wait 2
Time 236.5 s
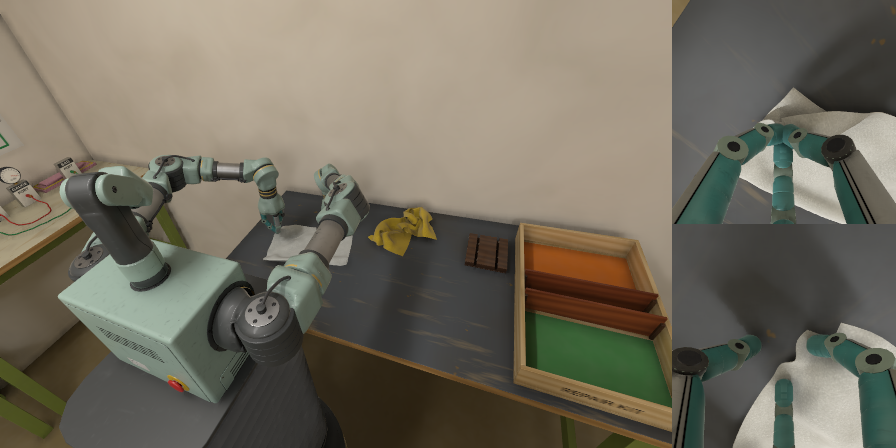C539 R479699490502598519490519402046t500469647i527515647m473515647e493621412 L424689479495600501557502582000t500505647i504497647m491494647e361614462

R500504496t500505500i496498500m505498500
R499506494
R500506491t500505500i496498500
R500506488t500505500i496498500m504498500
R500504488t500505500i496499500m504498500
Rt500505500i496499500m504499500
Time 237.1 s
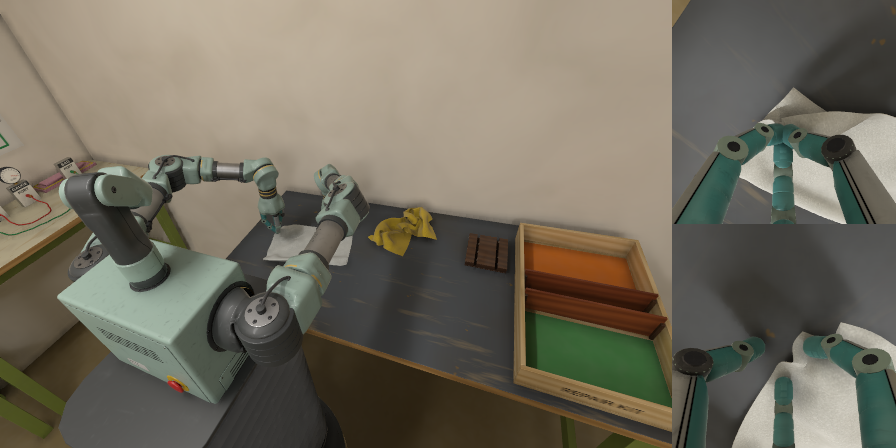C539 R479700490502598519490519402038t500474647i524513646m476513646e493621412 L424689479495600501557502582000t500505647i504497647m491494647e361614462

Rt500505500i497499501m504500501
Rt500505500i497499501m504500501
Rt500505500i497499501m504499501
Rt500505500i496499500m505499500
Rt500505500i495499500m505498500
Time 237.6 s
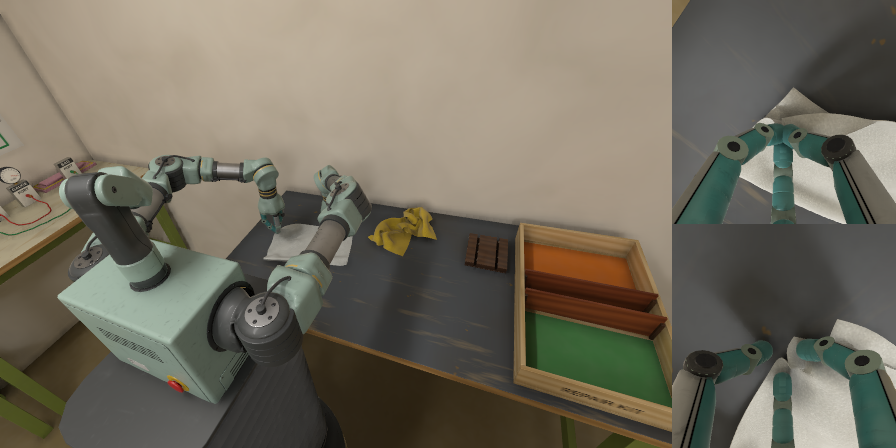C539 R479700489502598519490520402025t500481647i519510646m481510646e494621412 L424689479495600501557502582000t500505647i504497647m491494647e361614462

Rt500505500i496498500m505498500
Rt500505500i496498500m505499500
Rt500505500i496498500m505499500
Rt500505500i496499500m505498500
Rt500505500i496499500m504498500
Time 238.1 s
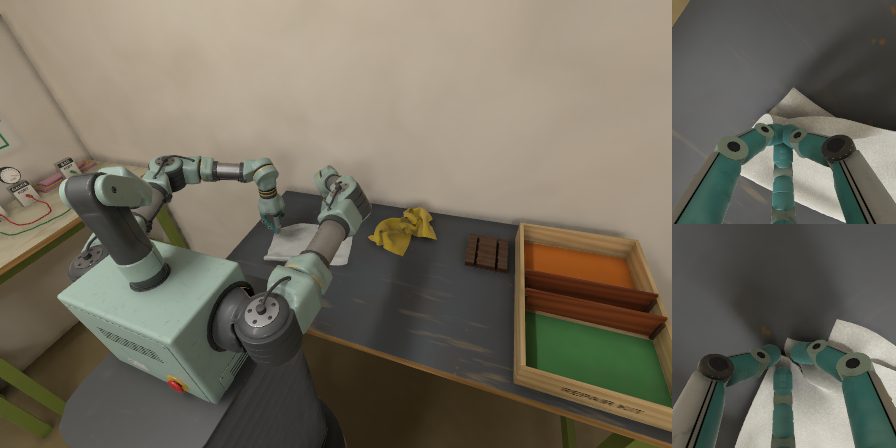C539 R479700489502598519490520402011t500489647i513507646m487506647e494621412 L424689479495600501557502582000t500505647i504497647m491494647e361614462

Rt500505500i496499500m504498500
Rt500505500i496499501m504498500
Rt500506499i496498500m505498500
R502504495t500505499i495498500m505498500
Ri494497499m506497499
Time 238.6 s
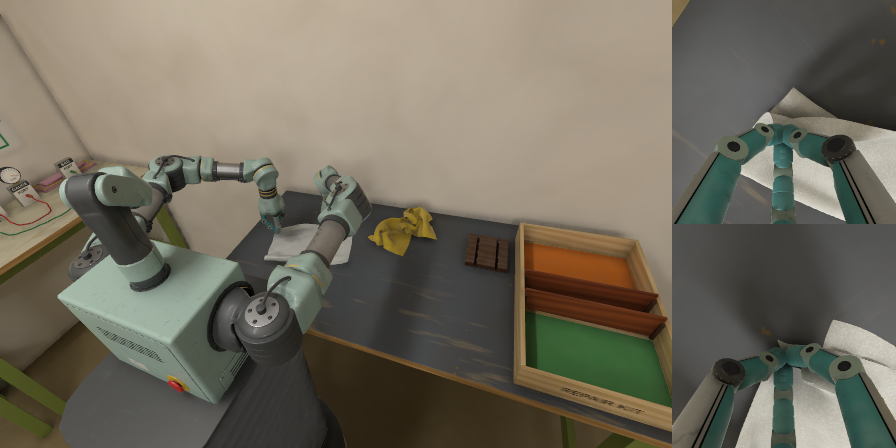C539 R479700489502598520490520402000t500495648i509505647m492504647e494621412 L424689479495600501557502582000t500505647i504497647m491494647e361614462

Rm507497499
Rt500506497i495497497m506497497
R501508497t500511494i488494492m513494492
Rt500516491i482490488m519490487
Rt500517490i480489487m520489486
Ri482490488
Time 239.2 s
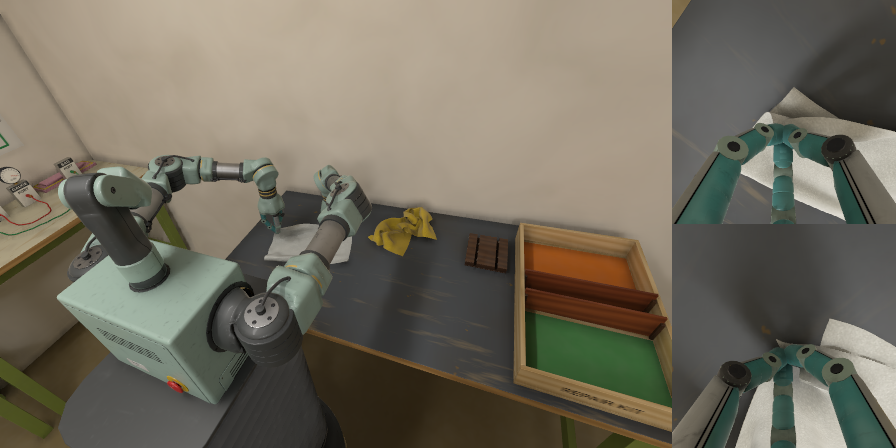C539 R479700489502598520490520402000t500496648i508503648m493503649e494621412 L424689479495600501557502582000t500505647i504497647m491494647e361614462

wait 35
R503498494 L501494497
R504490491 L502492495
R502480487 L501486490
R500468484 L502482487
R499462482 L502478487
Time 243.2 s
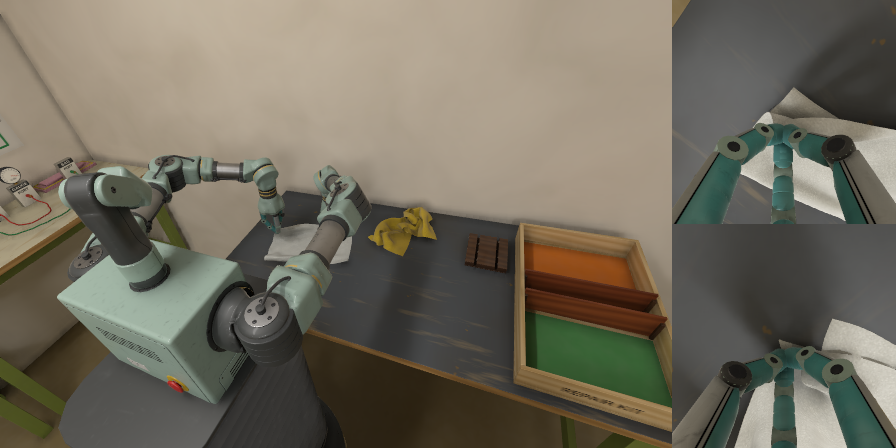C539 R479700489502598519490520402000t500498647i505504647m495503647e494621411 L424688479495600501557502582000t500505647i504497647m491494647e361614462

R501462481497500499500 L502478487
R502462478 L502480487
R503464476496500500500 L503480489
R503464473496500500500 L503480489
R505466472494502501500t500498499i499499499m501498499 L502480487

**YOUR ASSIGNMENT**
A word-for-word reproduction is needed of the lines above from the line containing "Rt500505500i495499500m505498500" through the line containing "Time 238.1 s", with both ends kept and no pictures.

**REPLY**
Rt500505500i495499500m505498500
Time 237.6 s
C539 R479700489502598519490520402025t500481647i519510646m481510646e494621412 L424689479495600501557502582000t500505647i504497647m491494647e361614462

Rt500505500i496498500m505498500
Rt500505500i496498500m505499500
Rt500505500i496498500m505499500
Rt500505500i496499500m505498500
Rt500505500i496499500m504498500
Time 238.1 s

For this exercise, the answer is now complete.